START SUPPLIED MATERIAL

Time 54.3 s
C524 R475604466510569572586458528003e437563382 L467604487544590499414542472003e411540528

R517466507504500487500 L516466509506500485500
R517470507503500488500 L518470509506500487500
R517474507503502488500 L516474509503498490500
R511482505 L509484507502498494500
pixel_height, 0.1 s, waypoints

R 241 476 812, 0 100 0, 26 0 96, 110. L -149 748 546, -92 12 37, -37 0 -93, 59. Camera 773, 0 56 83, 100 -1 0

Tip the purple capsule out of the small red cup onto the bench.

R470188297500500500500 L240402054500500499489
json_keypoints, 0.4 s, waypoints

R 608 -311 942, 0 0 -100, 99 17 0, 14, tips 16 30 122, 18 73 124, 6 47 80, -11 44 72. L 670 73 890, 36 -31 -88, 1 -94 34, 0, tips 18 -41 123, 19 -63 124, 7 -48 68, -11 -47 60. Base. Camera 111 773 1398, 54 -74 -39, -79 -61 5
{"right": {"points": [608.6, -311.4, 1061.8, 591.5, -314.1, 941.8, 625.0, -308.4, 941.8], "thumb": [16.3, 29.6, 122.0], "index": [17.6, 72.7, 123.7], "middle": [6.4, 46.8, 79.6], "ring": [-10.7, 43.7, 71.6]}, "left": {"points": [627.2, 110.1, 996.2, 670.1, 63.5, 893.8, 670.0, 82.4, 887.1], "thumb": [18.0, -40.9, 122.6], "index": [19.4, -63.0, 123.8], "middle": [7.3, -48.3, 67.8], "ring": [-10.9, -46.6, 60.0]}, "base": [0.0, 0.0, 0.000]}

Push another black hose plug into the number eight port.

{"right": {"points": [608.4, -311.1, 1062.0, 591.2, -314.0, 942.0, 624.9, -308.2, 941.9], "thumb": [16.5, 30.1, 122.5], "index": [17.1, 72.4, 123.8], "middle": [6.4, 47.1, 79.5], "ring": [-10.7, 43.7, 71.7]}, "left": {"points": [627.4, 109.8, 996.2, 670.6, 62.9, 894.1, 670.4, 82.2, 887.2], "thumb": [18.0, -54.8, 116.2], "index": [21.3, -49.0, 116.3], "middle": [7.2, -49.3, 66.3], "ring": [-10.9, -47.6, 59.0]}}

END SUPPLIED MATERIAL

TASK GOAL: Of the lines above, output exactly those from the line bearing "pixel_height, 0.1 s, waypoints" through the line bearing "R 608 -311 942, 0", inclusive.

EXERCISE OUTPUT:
pixel_height, 0.1 s, waypoints

R 241 476 812, 0 100 0, 26 0 96, 110. L -149 748 546, -92 12 37, -37 0 -93, 59. Camera 773, 0 56 83, 100 -1 0

Tip the purple capsule out of the small red cup onto the bench.

R470188297500500500500 L240402054500500499489
json_keypoints, 0.4 s, waypoints

R 608 -311 942, 0 0 -100, 99 17 0, 14, tips 16 30 122, 18 73 124, 6 47 80, -11 44 72. L 670 73 890, 36 -31 -88, 1 -94 34, 0, tips 18 -41 123, 19 -63 124, 7 -48 68, -11 -47 60. Base. Camera 111 773 1398, 54 -74 -39, -79 -61 5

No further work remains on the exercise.